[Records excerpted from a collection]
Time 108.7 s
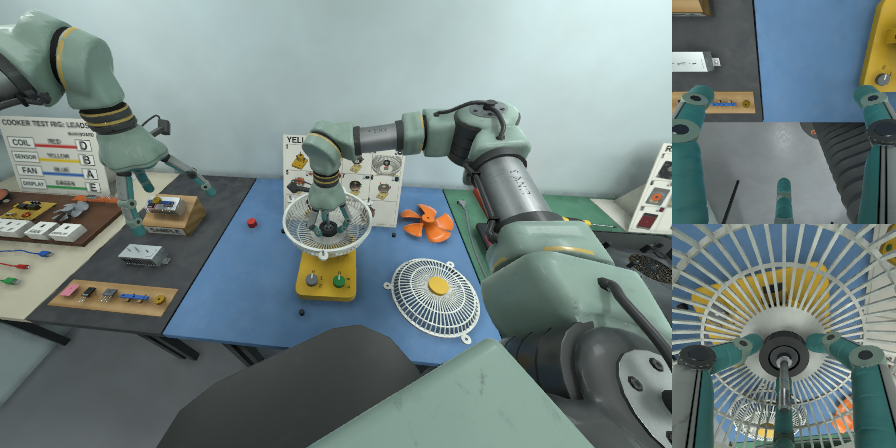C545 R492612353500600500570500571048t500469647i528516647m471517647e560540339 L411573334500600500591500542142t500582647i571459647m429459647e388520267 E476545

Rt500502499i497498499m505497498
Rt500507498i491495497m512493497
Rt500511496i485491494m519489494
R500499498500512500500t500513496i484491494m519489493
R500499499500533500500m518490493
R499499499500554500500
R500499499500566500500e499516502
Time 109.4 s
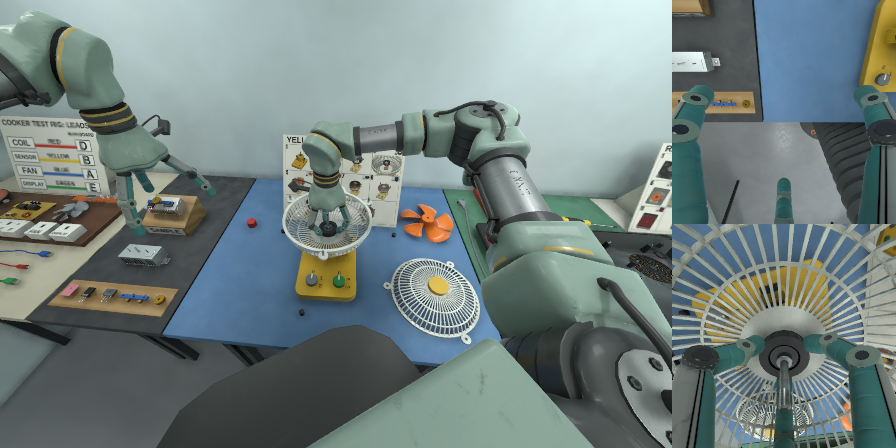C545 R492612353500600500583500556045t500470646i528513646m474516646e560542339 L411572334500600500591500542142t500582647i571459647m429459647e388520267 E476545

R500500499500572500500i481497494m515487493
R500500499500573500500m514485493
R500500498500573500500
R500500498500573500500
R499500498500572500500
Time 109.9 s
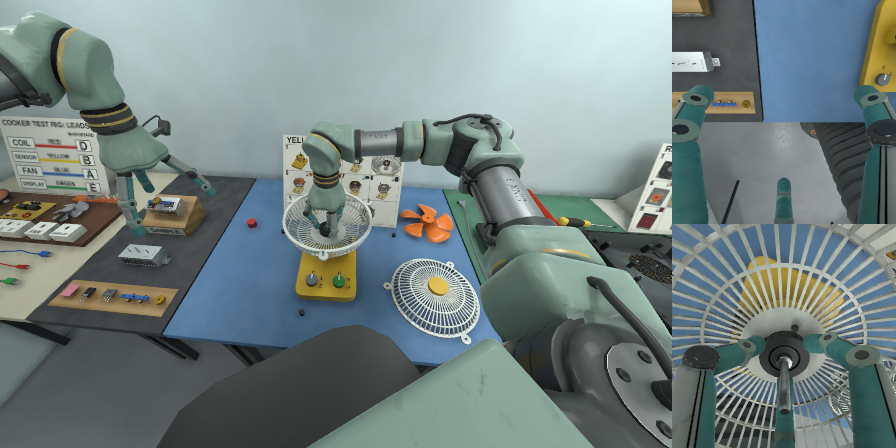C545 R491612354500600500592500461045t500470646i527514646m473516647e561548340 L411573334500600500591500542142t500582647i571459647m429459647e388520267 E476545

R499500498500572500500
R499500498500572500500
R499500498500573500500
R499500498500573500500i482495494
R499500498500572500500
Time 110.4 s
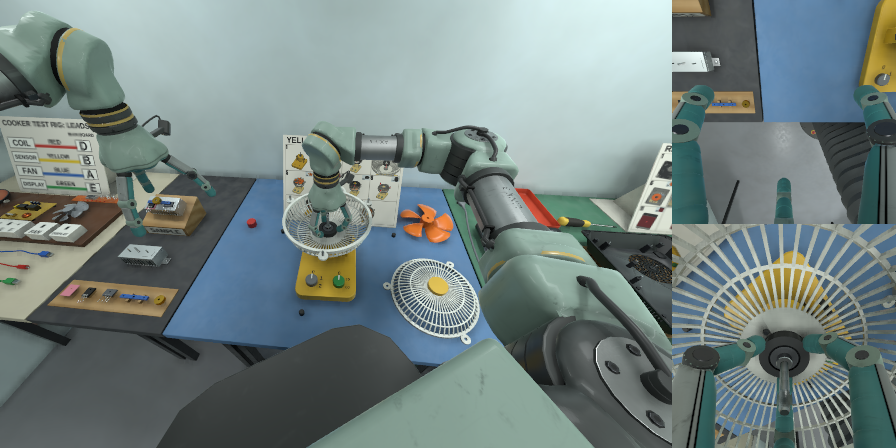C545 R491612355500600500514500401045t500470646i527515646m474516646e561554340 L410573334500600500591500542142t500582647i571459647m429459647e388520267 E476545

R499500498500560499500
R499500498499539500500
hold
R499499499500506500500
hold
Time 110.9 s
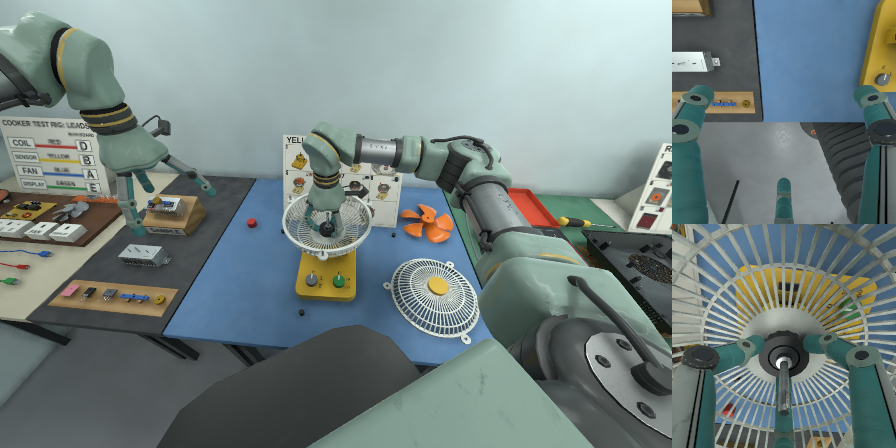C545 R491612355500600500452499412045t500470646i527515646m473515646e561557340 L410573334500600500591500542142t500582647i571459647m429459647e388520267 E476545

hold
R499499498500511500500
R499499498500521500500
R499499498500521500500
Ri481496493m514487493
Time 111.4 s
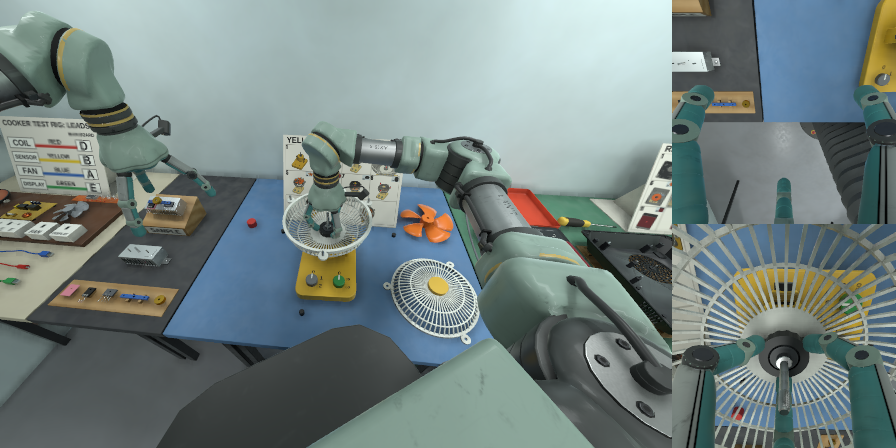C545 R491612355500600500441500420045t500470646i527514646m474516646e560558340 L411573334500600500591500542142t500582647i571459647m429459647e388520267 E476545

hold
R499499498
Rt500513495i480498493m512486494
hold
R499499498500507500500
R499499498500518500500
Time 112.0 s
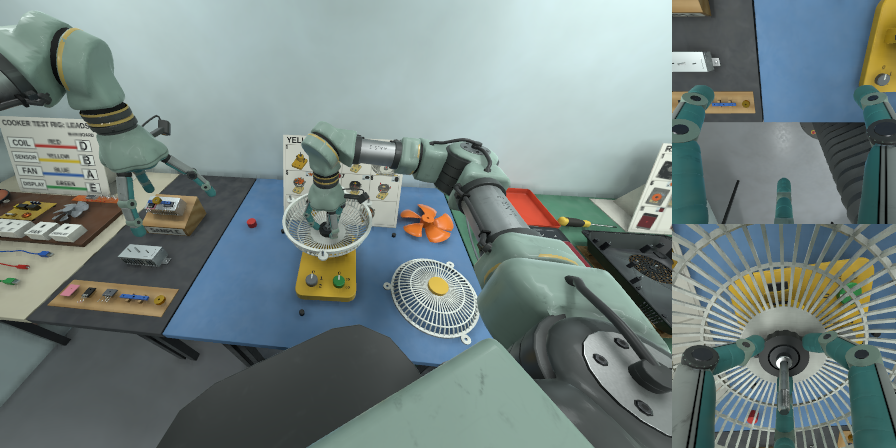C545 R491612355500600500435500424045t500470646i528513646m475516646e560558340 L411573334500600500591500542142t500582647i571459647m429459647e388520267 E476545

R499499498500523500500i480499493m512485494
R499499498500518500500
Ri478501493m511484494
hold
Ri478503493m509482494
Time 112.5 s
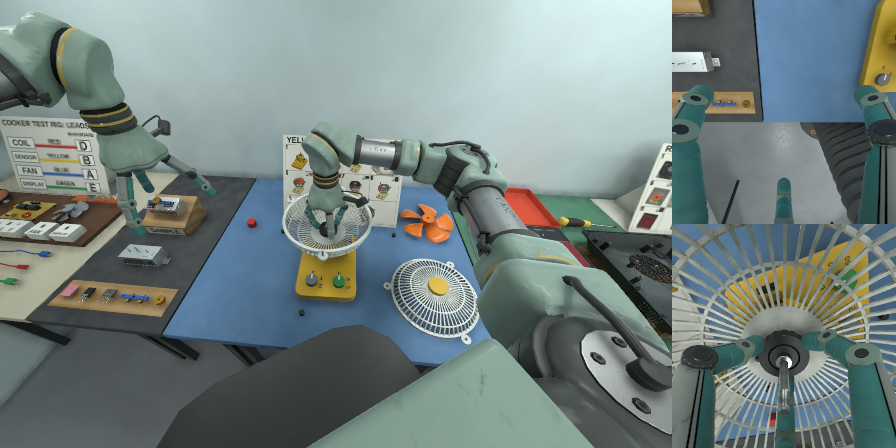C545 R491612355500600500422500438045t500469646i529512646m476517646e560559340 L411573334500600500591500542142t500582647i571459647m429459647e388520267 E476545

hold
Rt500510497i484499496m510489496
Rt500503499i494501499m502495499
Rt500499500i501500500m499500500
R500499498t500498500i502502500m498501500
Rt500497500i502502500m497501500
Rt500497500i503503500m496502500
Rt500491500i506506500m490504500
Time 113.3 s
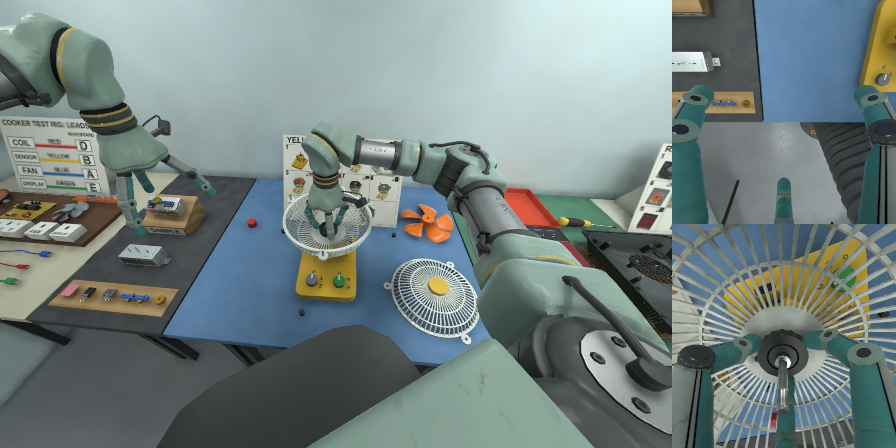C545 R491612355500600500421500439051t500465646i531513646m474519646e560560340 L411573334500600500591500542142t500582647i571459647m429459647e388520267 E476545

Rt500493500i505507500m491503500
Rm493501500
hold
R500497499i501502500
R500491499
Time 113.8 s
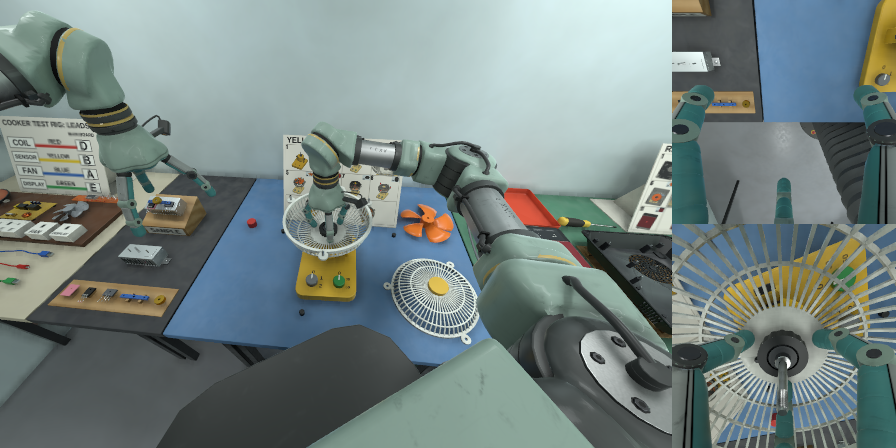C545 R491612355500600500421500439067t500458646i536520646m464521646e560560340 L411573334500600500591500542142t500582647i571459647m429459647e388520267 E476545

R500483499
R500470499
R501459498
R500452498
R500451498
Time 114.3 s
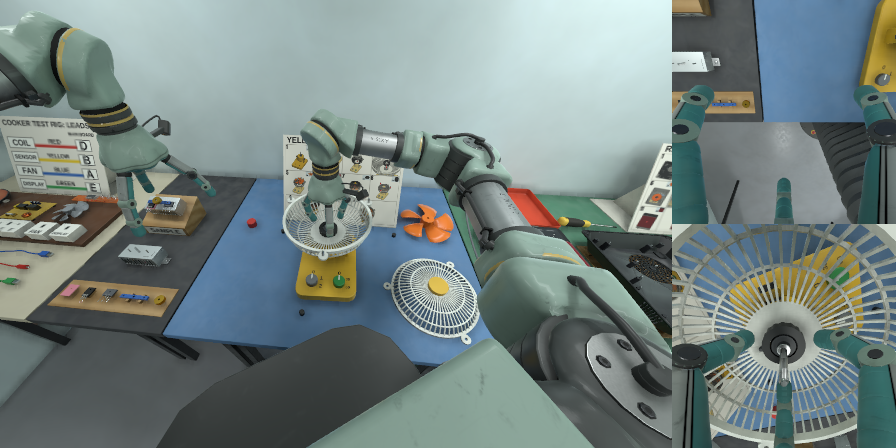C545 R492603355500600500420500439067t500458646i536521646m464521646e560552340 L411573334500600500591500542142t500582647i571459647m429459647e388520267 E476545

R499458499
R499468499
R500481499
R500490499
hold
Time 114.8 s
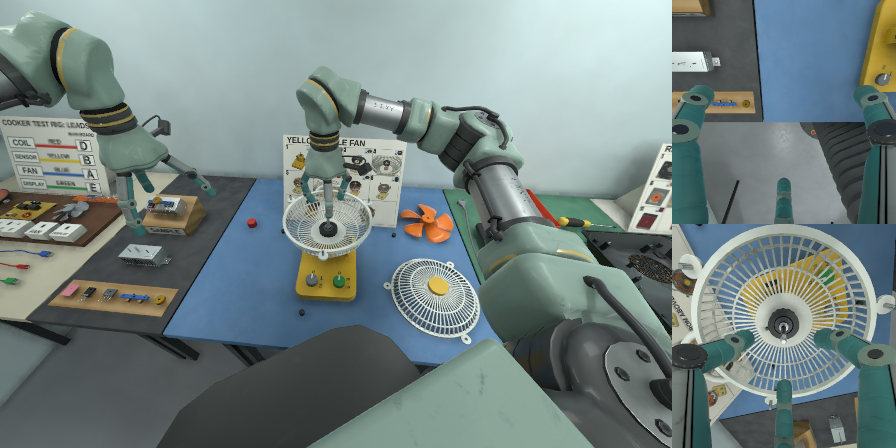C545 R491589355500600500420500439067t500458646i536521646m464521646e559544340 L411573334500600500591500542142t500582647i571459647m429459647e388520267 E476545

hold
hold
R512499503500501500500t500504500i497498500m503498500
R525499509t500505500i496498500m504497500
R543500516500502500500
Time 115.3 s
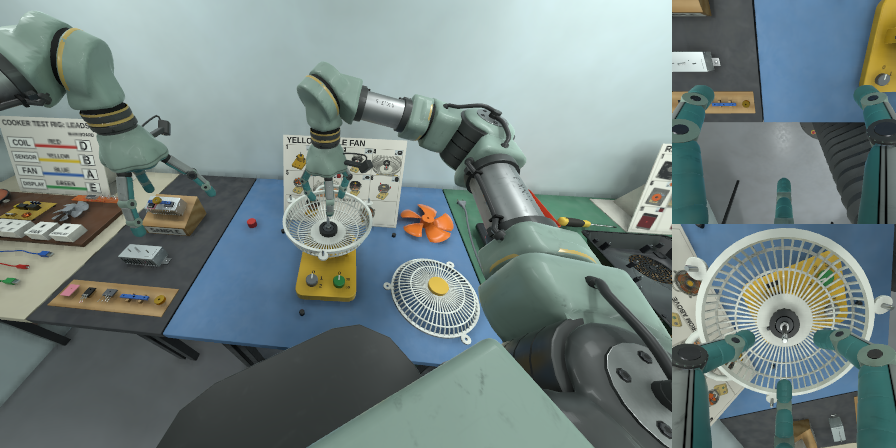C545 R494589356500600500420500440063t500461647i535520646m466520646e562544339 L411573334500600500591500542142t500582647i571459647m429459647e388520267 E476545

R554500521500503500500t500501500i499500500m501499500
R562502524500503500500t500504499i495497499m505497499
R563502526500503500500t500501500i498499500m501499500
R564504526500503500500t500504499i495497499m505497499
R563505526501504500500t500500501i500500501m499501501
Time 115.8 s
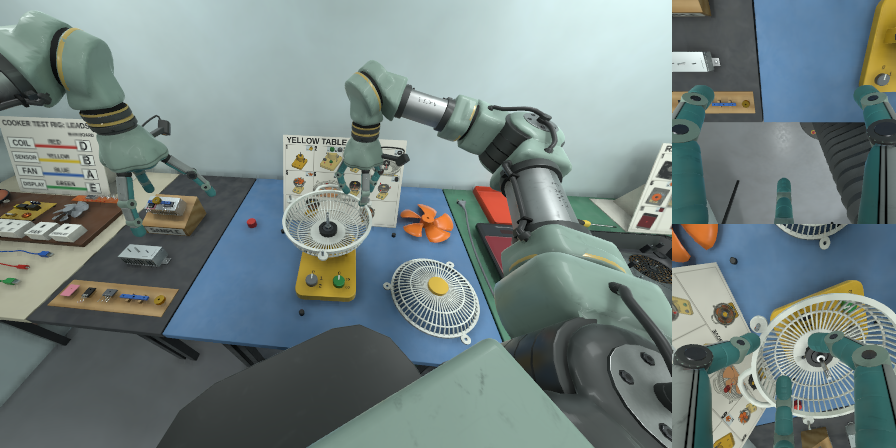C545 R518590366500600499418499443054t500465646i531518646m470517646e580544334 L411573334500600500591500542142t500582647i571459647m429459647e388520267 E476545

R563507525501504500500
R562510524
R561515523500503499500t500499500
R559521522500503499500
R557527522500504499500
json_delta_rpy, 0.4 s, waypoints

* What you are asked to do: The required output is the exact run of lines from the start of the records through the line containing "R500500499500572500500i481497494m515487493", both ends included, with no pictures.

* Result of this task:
Time 108.7 s
C545 R492612353500600500570500571048t500469647i528516647m471517647e560540339 L411573334500600500591500542142t500582647i571459647m429459647e388520267 E476545

Rt500502499i497498499m505497498
Rt500507498i491495497m512493497
Rt500511496i485491494m519489494
R500499498500512500500t500513496i484491494m519489493
R500499499500533500500m518490493
R499499499500554500500
R500499499500566500500e499516502
Time 109.4 s
C545 R492612353500600500583500556045t500470646i528513646m474516646e560542339 L411572334500600500591500542142t500582647i571459647m429459647e388520267 E476545

R500500499500572500500i481497494m515487493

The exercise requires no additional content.